Force 2030 impacts large territorial areas and potential military operational scenarios in the Indo-Pacific region. These may include military operations in littoral areas in this region including megacities such as Guangzhou, Hong Kong, Jakarta, Karachi, Manila, Mumbai, Seoul, Shanghai, Shenzen, and Singapore. Each of these cities have unique historical, political, and socio-economic conditions that may require U.S. and allied forces to conduct quick strike or sustained military operations in these areas against opposing national militaries and local militias. Such operations would have to deal with diverse physical terrain, climates, and operating conditions including conducting combat operations in crowded neighborhoods, alleys, or in underground infrastructures like mass transit entities or water and sewer transmission lines. Acquiring timely and accurate geospatial intelligence for macro and micro neighborhoods of these megacities and developing mutually beneficial collaborative relationships with indigenous allies will be critical to achieving operational success and minimizing international reputational damage in the midst of urban conflict, the scale and human cost of which may far exceed the classic precedent, Stalingrad.
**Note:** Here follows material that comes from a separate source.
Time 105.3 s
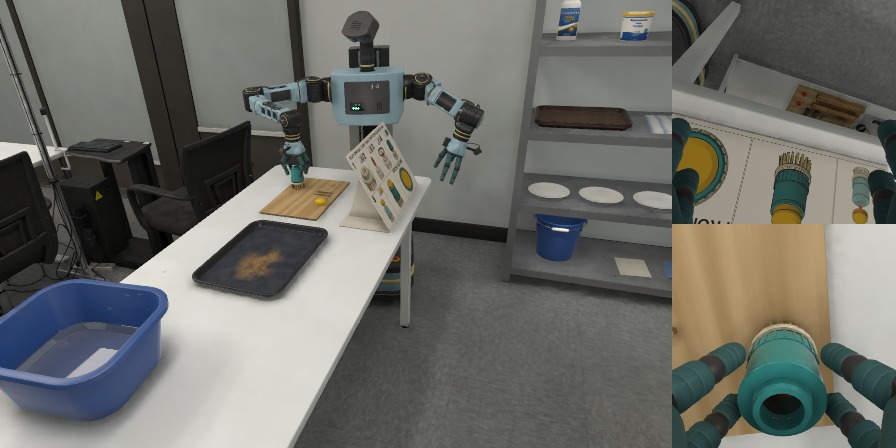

Force Design 2030 must be followed up with realistic financial cost estimates and force personnel support levels in subsequent documents and political debate. It will need to be incorporated into U.S. and allied professional military educational curriculum and research along with force doctrinal documents. It provides food for thought for anyone interested in emerging international security and geopolitical issues due to its emphasis on operational activity in the Eurasian and Rimland regions covered by Mackinder and Spykman in their writings. This document and subsequent U.S. strategic documents will be carefully studied and analyzed by U.S., allied, and adversary militaries. U.S. congressional committees and parliamentary committees in U.S. and allied countries, who must fund and oversee the proposals contained in this strategic document, will undoubtedly explore in hearings its implications for national security requirements in an international fiscal environment which has been acutely strained by the costs associated with responding to Covid-19.